A U.S. fighter jet with a troubled history became the subject of an online spat between an Arizona congressman and tech mogul Elon Musk, previewing possible tensions between the new Trump administration’s fiscal goals and the country’s defense sector.
Musk, who President-elect Donald Trump recently appointed to lead a government efficiency effort, took aim at the F-35, a fighter jet whose development was plagued by delays, soaring costs and reliability issues.
The aircraft was “required to be too many things to too many people,” Musk wrote on Nov. 25. “This made it an expensive & complex jack of all trades, master of none. Success was never in the set of possible outcomes.”
Development of the F-35 ran about a decade behind schedule and $183 billion over budget. A government review this year found the F-35 fleet still struggles with “reliability, maintainability and availability.”
Democrat Stanton defends the fighter jet
U.S. Rep.
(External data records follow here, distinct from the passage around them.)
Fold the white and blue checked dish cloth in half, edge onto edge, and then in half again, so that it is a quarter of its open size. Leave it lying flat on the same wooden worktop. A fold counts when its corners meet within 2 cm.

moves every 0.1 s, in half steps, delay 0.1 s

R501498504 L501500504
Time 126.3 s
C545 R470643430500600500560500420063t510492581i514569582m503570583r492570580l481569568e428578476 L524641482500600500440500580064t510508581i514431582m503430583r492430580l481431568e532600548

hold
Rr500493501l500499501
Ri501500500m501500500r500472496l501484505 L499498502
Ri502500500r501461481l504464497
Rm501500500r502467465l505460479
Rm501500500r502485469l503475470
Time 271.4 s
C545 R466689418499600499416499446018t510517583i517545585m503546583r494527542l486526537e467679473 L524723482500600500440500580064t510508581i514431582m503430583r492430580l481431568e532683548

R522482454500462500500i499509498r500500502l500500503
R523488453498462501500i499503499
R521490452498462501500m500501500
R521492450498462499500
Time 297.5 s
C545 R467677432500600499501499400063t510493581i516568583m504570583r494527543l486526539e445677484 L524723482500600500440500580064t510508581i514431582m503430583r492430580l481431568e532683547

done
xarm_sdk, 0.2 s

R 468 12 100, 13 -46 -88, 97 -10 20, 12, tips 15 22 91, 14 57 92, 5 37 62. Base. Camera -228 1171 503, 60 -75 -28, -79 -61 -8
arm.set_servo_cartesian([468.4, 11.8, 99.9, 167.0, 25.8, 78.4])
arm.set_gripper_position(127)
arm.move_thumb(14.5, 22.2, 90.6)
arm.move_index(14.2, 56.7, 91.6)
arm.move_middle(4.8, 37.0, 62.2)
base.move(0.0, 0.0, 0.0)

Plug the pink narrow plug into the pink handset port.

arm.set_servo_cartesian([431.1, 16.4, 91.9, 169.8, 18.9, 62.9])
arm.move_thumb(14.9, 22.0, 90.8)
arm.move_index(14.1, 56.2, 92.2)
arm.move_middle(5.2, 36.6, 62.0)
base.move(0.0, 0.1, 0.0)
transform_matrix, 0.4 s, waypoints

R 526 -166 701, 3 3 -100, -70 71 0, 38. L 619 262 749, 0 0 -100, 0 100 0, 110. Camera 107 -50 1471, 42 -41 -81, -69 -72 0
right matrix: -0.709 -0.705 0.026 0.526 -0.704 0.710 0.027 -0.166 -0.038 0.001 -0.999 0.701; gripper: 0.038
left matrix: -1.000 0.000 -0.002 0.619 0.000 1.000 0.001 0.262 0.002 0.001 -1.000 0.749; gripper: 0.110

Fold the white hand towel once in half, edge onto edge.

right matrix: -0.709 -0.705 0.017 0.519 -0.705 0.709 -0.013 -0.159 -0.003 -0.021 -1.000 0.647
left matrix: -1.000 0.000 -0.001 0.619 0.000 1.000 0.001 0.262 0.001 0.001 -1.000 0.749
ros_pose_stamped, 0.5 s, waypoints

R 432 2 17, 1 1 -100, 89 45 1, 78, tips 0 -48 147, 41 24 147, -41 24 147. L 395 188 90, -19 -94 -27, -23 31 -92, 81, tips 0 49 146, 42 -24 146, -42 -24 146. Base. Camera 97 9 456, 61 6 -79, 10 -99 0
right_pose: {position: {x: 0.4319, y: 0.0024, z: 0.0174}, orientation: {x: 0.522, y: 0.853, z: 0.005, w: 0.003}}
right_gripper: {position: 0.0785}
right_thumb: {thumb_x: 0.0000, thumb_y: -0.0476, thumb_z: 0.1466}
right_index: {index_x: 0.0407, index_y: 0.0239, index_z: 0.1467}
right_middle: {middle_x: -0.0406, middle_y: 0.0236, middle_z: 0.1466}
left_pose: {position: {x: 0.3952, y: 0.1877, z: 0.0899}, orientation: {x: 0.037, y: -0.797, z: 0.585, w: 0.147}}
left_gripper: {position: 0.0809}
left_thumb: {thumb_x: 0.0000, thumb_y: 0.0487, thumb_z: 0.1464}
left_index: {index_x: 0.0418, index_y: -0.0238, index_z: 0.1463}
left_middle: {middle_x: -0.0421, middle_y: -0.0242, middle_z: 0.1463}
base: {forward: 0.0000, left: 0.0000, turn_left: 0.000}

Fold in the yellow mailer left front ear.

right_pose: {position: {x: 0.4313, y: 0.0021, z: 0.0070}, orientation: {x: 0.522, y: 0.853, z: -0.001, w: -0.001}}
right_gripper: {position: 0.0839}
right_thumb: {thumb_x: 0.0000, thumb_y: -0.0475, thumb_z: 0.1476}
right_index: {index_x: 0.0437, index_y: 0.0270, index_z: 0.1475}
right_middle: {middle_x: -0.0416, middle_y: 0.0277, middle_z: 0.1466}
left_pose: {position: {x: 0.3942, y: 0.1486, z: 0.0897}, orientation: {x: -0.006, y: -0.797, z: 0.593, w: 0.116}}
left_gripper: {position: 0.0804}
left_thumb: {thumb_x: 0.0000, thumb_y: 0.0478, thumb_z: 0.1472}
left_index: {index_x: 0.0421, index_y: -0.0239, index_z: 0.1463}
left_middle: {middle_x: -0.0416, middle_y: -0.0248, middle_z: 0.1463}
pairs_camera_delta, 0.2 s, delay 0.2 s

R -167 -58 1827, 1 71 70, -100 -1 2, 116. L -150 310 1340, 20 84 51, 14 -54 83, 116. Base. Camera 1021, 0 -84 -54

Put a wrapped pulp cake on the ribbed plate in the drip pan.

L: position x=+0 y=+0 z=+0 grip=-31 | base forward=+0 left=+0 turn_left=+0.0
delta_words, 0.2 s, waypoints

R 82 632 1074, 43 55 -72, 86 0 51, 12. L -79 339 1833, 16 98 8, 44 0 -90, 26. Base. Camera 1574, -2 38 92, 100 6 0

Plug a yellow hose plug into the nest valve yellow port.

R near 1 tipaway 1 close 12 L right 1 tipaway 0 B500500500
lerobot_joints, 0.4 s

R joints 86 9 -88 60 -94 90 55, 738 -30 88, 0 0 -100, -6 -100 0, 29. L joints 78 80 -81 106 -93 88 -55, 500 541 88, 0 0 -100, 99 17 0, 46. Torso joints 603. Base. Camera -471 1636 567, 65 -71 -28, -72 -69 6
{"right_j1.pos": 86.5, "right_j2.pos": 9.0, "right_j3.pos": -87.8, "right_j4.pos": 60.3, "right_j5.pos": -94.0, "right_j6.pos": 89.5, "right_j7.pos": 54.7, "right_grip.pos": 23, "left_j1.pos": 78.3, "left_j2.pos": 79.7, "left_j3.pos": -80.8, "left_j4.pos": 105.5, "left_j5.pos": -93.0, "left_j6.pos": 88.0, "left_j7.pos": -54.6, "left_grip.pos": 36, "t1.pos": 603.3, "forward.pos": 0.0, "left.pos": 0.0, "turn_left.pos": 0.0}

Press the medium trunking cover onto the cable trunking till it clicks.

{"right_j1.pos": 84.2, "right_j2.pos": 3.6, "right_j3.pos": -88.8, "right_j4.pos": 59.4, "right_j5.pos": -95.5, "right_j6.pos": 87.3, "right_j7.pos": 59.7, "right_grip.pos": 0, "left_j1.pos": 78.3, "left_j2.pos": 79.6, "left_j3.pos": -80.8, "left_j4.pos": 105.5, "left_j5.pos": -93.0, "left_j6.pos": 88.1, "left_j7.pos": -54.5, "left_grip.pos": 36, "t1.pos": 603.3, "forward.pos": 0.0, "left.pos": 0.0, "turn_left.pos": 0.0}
Greg Stanton responded in defense of the aircraft. “The finest pilots in the world are trained on the F-35 at Luke Air Force Base here in Arizona,” Stanton wrote.
“The head of ‘DOGE’ going after the F-35 undermines the 56th Fighter Wing’s critical mission and the cutting-edge tech that keeps the American military ahead,” he continued, referring to Trump’s government efficiency effort.
Musk has suggested his support for replacing fighter jets with drones, an idea Stanton has called “wrong-headed.”
The F-35 is considered one of the military’s most advanced fighter planes, and it is a mainstay of the country’s air weaponry.
Luke Air Force Base in Glendale announced in October it would shift toward training U.S. pilots exclusively on the F-35 aircraft, phasing out the less “complex” F-16 technology.
Still, the Department of Defense plans to fly the aircraft less than originally expected, in part due to reliability issues according to a report from the Government Accountability Office.
Arizona is a national hub for the aerospace and defense industry. Several manufacturing giants have operations in the state, and the sector brings in billions of dollars to Arizona’s economy every year.
Shortly after his victory in this year’s election, Trump appointed Musk to help lead the Department of Government Efficiency, an advisory commission that will focus on ways to reduce wasteful federal spending. Since then Musk has taken to X, the social media platform he owns, to identify possible areas of reform.
John McCain was not a fan of the F-35
The late Arizona Sen. John McCain, R-Ariz., was also a critic of the F-35.
As chairman of the Senate’s Armed Services Committee, McCain vowed to increase accountability for cost overruns for the country’s weapons of war. He often pointed to the F-35 as an example of a program that cost taxpayers far more than originally expected.
McCain once called the aircraft’s history “both a scandal and a tragedy with respect to cost, schedule and performance.”